Увидев, как мои глаза перебегают от ягод к нему и обратно, Трент состроил вопросительную физиономию. Предложить их мне он не собирался, так что я потянулась и сама их взяла.
– А у Такаты автомобиль не лучше твоего, – сказала я, переворачивая вазочку над остатками вафли. – Я просто тебя подначивала.
– Я так и понял, – ответил он, усмехнувшись.
Он не ел, и я посмотрела на него, сидящего с ножом и вилкой, наблюдающего, как я выскребаю последние ягодки ножом для масла.
– Что? – спросила я, ставя чашку на стол. – Уже больше нету.
Он аккуратно отрезал кусочек вафли.
– Так вы недавно виделись с Такатой?
Я пожала плечами.
– Мы с Айви будем работать охраной на его концерте в пятницу. – Я вложила кусочек вафли в рот и закрыла глаза, пока жевала. – Господи, как вкусно. – Он ничего не сказал, и я открыла глаза. – А… а ты пойдешь?
– Нет.
Повернувшись снова к своей тарелке, я посмотрела на него из-под волос.
– Это правильно. – Я откусила еще кусок. – Он – это совсем другое. Во время нашего разговора он был в оранжевых штанах. А волосы у него вот до сих пор. – Я показала. – Но ты же его, наверное, знаешь. Лично.
Трент обрабатывал свою вафлю с настойчивой медлительностью улитки.
– Мы однажды встречались.
Довольная, я собрала всю земляничку с остатков моей вафли и на ней сосредоточилась.

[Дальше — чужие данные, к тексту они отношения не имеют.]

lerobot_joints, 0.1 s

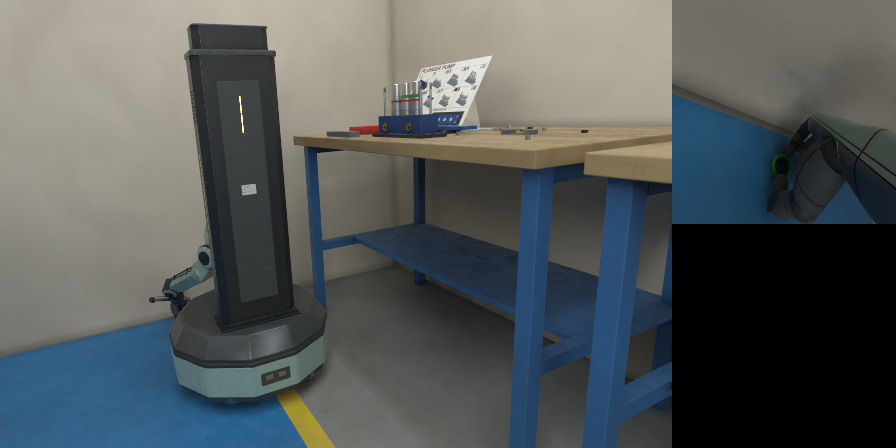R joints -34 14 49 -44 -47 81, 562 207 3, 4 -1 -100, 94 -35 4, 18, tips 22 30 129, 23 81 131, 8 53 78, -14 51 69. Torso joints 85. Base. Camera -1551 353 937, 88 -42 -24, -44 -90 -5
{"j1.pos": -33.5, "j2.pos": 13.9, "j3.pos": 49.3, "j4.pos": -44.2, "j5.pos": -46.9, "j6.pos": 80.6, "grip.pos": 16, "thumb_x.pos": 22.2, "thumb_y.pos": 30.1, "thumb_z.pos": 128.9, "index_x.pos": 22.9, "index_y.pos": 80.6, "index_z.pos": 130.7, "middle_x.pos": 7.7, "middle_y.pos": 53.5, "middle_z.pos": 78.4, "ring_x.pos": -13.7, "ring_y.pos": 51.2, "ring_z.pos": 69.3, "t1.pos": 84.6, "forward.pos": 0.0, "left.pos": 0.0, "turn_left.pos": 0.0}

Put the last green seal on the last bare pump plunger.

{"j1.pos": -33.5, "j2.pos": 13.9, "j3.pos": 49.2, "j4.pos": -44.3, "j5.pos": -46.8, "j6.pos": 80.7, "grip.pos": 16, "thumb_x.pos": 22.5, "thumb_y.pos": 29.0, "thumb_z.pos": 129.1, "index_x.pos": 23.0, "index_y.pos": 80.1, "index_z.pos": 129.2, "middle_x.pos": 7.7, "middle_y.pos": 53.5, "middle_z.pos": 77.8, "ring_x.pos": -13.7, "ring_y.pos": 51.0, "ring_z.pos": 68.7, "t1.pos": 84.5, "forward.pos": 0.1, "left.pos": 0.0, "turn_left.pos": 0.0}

– Он подобрал меня на улице, подвез и высадил на скоростной автостраде. – Я улыбнулась. – По крайней мере он велел кому-то из своих мою машину туда подвезти. Ты слышал его новую песню?
Я могу сколько угодно поддерживать разговор, если он о музыке. А Трент любит Такату, это я про него знала. – «Красные ленты»? – спросил Трент со странным интересом.

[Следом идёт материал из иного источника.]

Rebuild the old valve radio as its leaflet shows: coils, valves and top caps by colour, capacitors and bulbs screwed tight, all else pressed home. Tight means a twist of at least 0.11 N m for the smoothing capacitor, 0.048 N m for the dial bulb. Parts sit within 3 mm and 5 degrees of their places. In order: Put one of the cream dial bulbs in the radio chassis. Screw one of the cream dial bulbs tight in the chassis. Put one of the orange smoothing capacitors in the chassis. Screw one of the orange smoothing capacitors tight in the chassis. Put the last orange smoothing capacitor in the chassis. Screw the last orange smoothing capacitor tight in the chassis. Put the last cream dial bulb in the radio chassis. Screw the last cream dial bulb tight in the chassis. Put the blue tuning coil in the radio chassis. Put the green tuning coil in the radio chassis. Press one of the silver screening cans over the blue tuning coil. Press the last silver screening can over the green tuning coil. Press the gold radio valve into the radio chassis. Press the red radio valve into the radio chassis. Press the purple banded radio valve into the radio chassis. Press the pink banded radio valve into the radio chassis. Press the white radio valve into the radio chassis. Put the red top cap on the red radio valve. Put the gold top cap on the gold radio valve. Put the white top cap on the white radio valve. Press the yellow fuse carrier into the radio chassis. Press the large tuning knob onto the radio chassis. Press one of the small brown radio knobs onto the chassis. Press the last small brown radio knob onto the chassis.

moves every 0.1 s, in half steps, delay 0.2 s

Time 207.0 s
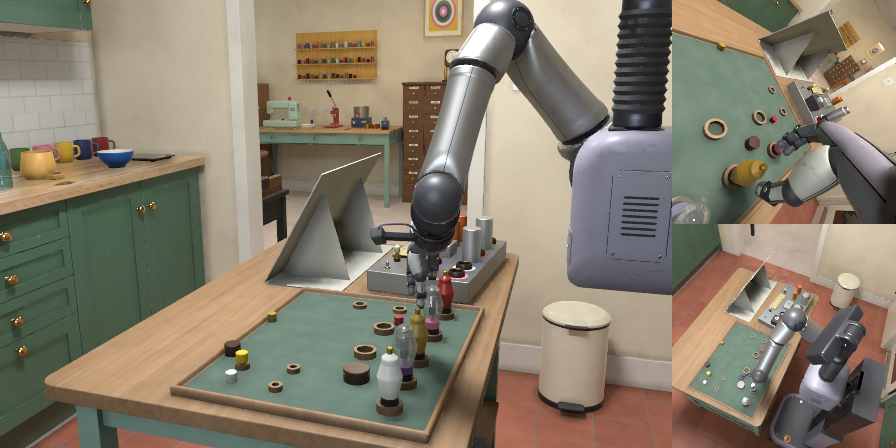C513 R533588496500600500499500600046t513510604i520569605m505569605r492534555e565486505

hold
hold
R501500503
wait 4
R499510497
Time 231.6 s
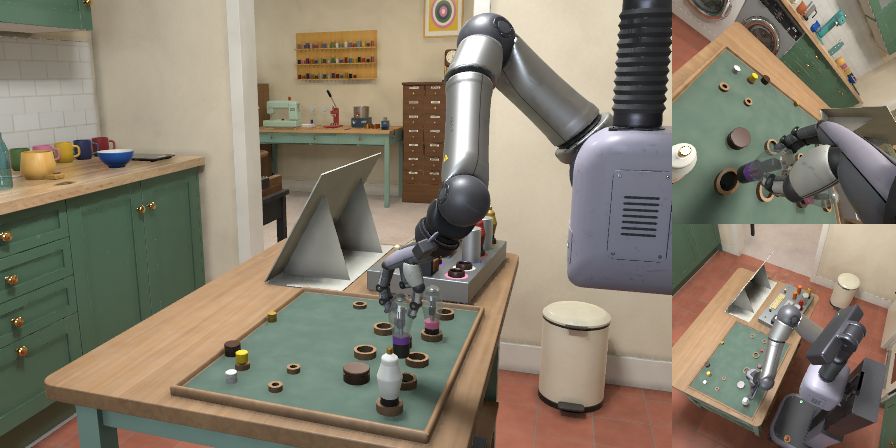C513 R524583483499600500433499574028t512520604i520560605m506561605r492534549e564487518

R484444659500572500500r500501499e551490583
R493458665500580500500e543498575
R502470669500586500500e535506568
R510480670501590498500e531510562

Я кивнула, проглотила то, что было во рту, и отодвинула тарелку. Земляничин больше не было, а я уже наелась.
– Ты ее слышал? – спросила я, устраиваясь в кресле с чашкой кофе.
– Слышал.
Оставив недоеденным небольшой клин вафли, Трент положил вилку и символически отодвинул тарелку. Я сделала еще глоточек кофе и замерла, сообразив, что Трент зеркально повторил и мою позу, и движение.
Ох, черт. Я ему нравлюсь.
Подражание движениям – классика в языке тела, означающая влечение. С таким чувством, будто я влезла куда-то, куда не хотела, я намеренно подалась вперед, плоско положив локоть на стол, пальцами держа ручку от чашки.
Не буду я играть в эти игры! Не буду.
– Ты моя вся целиком, – сухо сказал Трент, явно безразличный к тому, что я думаю. – У этого человека нет скромности. Когда-нибудь это ему выйдет боком.
Глядя куда-то вдаль, он тоже положил локоть на стол. У меня похолодели щеки и перехватило дыхание, но не от того, что он сделал, а от его слов.
– Черт побери! – выругалась я. – Ты наследник вампира! Трент резко обернулся ко мне:
– Простите?
– Стихи! – торопилась я выложить. – Он их не публиковал. Они на вампирской дорожке, которую слышат только неживые вампиры и их наследники. Бог ты мой! Значит, ты укушен!